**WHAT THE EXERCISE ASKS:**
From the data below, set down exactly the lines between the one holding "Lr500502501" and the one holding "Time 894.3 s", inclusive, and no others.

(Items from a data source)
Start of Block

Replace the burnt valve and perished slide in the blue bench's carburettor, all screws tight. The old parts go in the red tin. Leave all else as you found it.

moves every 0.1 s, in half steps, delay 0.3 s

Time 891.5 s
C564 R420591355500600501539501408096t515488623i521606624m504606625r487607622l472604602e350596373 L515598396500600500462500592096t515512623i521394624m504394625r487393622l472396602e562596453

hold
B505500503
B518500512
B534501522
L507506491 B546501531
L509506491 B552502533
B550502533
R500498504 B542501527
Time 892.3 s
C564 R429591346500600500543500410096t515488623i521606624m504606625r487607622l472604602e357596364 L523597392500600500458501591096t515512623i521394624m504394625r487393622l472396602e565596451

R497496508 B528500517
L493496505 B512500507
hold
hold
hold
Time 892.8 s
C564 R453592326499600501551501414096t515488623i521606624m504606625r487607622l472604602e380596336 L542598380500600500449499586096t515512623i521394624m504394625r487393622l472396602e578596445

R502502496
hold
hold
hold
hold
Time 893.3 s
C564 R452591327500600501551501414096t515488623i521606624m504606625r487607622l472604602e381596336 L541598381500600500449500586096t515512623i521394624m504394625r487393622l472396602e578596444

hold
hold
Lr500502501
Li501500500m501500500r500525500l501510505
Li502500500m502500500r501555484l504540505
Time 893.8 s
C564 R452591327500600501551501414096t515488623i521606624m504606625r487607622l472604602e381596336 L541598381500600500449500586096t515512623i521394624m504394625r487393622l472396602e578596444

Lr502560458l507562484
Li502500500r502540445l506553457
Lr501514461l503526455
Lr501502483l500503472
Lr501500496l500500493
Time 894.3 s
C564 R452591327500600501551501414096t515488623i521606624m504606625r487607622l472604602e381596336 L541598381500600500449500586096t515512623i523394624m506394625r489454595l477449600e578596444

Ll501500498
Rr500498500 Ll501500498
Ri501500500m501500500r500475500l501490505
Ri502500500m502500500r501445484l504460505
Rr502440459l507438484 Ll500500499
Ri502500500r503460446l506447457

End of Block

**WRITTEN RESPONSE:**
Lr500502501
Li501500500m501500500r500525500l501510505
Li502500500m502500500r501555484l504540505
Time 893.8 s
C564 R452591327500600501551501414096t515488623i521606624m504606625r487607622l472604602e381596336 L541598381500600500449500586096t515512623i521394624m504394625r487393622l472396602e578596444

Lr502560458l507562484
Li502500500r502540445l506553457
Lr501514461l503526455
Lr501502483l500503472
Lr501500496l500500493
Time 894.3 s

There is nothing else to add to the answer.